L’oncle Henri Paul reconnaît bien volontiers sa mauvaise foi. Ce site fait la part belle à Poincaré. Probablement une part trop belle.
Prenons l’exemple de la topologie des surfaces algébriques. Lorsqu’il revient sur sa carrière, S. Lefschetz insiste beaucoup plus sur l’influence d’Emile Picard que sur celle de Poincaré.
Emile est né en 1856 (donc deux ans après Poincaré) et décédé en 1941. Son œuvre est extraordinairement variée. Ses travaux sur les surfaces algébriques sont d’une grande profondeur.
Le premier tome de son livre « Théorie des fonctions algébriques de deux variables », écrit avec G. Simart (capitaine de frégate !) a été publié en 1897, soit à peine deux ans après le mémoire « Analysis Situs » de Poincaré, et deux ans avant le premier complément. Poincaré n’est cité que huit fois. Lefschetz explique clairement que c’est ce livre qui l’a motivé et qu’il a essayé de comprendre, sans y réussir véritablement.
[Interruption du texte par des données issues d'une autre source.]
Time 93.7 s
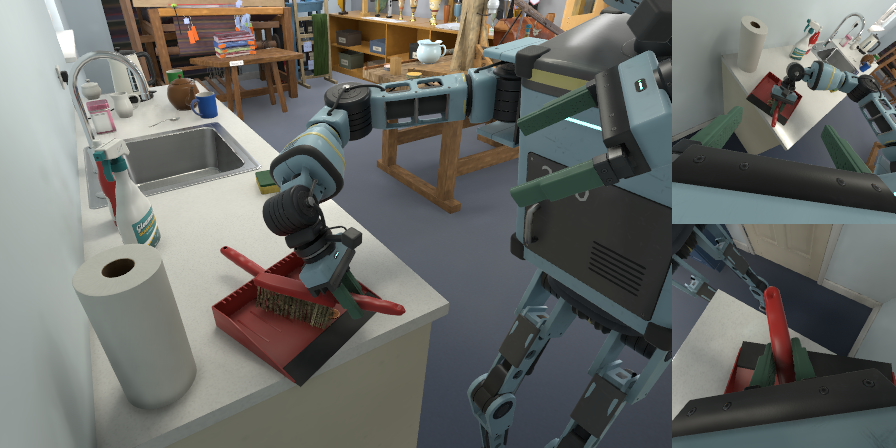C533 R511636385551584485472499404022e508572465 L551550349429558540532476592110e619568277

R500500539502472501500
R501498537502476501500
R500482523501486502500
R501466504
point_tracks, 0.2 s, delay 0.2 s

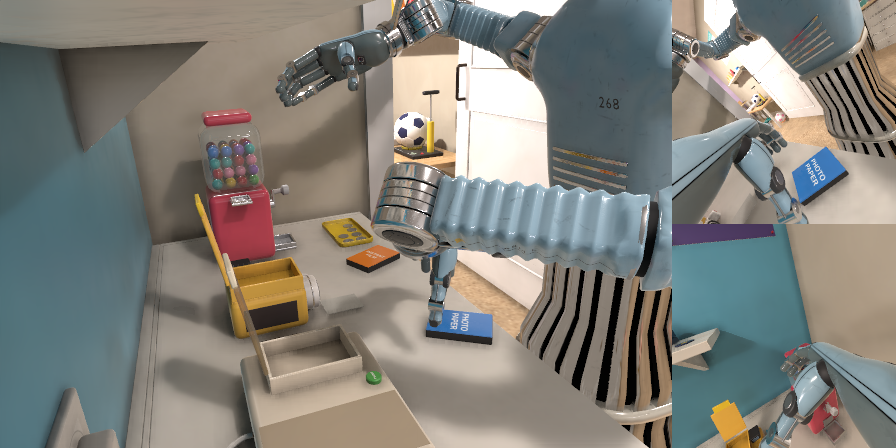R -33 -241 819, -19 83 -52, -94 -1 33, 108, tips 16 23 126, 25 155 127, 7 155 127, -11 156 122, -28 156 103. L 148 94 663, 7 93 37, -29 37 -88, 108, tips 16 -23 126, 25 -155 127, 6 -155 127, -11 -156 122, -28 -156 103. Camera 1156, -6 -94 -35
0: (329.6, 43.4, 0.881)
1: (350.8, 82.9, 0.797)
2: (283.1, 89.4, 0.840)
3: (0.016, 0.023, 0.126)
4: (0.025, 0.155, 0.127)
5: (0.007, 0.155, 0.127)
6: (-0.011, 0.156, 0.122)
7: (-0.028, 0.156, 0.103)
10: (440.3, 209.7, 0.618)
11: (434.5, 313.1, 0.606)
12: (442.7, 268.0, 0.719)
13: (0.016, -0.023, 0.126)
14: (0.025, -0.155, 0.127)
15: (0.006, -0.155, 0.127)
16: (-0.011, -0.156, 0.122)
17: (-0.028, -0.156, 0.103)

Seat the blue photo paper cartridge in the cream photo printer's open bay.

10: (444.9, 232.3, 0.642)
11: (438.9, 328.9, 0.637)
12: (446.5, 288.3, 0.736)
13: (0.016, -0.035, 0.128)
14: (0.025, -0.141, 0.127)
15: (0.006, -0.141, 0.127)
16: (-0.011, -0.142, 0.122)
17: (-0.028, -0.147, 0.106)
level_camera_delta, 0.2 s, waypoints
Les liens entre Poincaré et Picard ne sont pas très « cordiaux ». La correspondance contient 14 lettres de Picard, entre 1881 et 1901. Dans les premières, on se donne du « Monsieur et cher collègue » et, une fois qu’ils sont tous les deux à l’Académie des Sciences (1887 pour Poincaré et 1889 pour Picard), on passe à « Mon cher ami » (tout en continuant à se vouvoyer). En 1901, Picard juge utile d’écrire :
Dans cette question des cycles à deux dimensions que nous travaillons tous deux actuellement, je tiens essentiellement à vous dire avec la plus grande sincérité les points que je possédais depuis longtemps et ceux qui ont pu plus ou moins directement m’être suggérés par des conversations avec vous.
Voyez le reste de la lettre.
Il y a clairement une compétition. Amicale ?
Nous avons déjà remarqué que le premier mémoire de Poincaré, lu entre les lignes, contient une première version du théorème de de Rham, mais que tout cela est bien obscur. Il est évident que les chapitres 1 et 2 du livre de Picard sont bien plus clairs et s’approchent beaucoup plus du théorème de de Rham. Quant à la dualité de Poincaré, Picard la démontre en degré 1. Il signale ensuite que Poincaré l’affirme en tout degré, mais ajoute sournoisement que « quelques points » de sa preuve « mériteraient d’être complétés ». Il n’a pas tort.
Henri Paul se sent un peu coupable de ne pas rendre à Picard ce qui est à Picard. Il faut dire que son livre n’est pas non plus très limpide.